Monday, August 27, 2012

Crazy Checks and Opiates: the New West Virginia

An excerpt from a new book by Chris Hedges about the dead end parts of America, this part about McDowell County in far southern West Virginia:
About half of those living in McDowell County depend on some kind of relief check such as Social Security, Disability, Supplemental Security Income (SSI), Temporary Assistance for Needy Families, retirement benefits, and unemployment to survive. They live on the margins, check to check, expecting no improvement in their lives and seeing none. The most common billboards along the roads are for law firms that file disability claims and seek state and federal payments. “Disability and Injury Lawyers,” reads one. It promises to handle “Social Security. Car Wrecks. Veterans. Workers’ Comp.” The 800 number ends in COMP. . . .

Joe and I are sitting in the Tug River Health Clinic in Gary with a registered nurse who does not want her name used. The clinic handles federal and state black lung applications. It runs a program for those addicted to prescription pills. It also handles what in the local vernacular is known as “the crazy check” -- payments obtained for mental illness from Medicaid or SSI -- a vital source of income for those whose five years of welfare payments have run out. Doctors willing to diagnose a patient as mentally ill are important to economic survival.

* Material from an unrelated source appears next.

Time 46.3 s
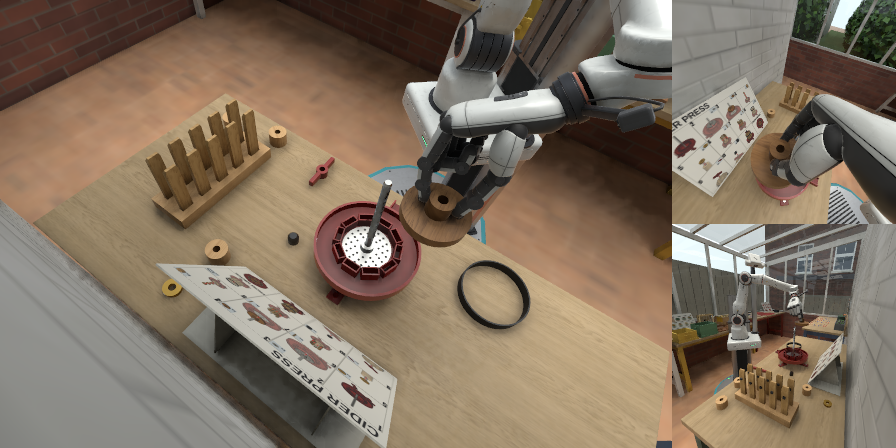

“They come in and want to be diagnosed as soon as they can for the crazy check,” the nurse says. “They will insist to us they are crazy. They will tell us, ‘I know I’m not right.’ People here are very resigned. They will avoid working by being diagnosed as crazy.”

The reliance on government checks, and a vast array of painkillers and opiates, has turned towns like Gary into modern opium dens. The painkillers OxyContin, fentanyl -- 80 times stronger than morphine -- Lortab, as well as a wide variety of anti-anxiety medications such as Xanax, are widely abused. Many top off their daily cocktail of painkillers at night with sleeping pills and muscle relaxants. And for fun, addicts, especially the young, hold “pharm parties,” in which they combine their pills in a bowl, scoop out handfuls of medication, swallow them, and wait to feel the result.

A decade ago only about 5% of those seeking treatment in West Virginia needed help with opiate addiction. Today that number has ballooned to 26%. It recorded 91 overdose deaths in 2001. By 2008 that number had risen to 390.
The existence of such islands of hopelessness is well known to most Americans. But what to do about them?

It seems to me that as with many things in America, political compromise between left and right has led to the worst possible situation. In the nineteenth-century such places would have emptied out, since people will move rather than starve. A generous state would provide jobs and education. (Memo to the American right: leftists don't want to give people welfare checks, we want to give them jobs.) Without the will to take either choice, we instead offer an assortment of benefits that provide just enough to get by, but not enough to raise anyone's spirits or provide them a secure foundation. In fact some of these programs seem designed to degrade the spirit rather than encourage it; in what reasonable world are people desperate to convince someone else that they are insane? And I don't mean that these people are lazy freeloaders. They probably really are "not right," living as they do with no hope for the future or pride in the past, surrounded by unemployed drug addicts, broken families, abandoned factories, boarded up mines, weed-choked farms, open-air drug markets ignored (or run by) the police, and people eager to do anything but give them decent jobs. I don't think, though, that a check that pays for only the bare minimum of subsistence is what they need.

(The pictures show, top, the old Gary District High School, and below, the nearby Iaeger Graded and Junior High School, from a ruin-obsessed photographer's tour of coal country.)

1 comment:

Alan said...

You don't know what you're talking about. You pass through here and think you know all about us.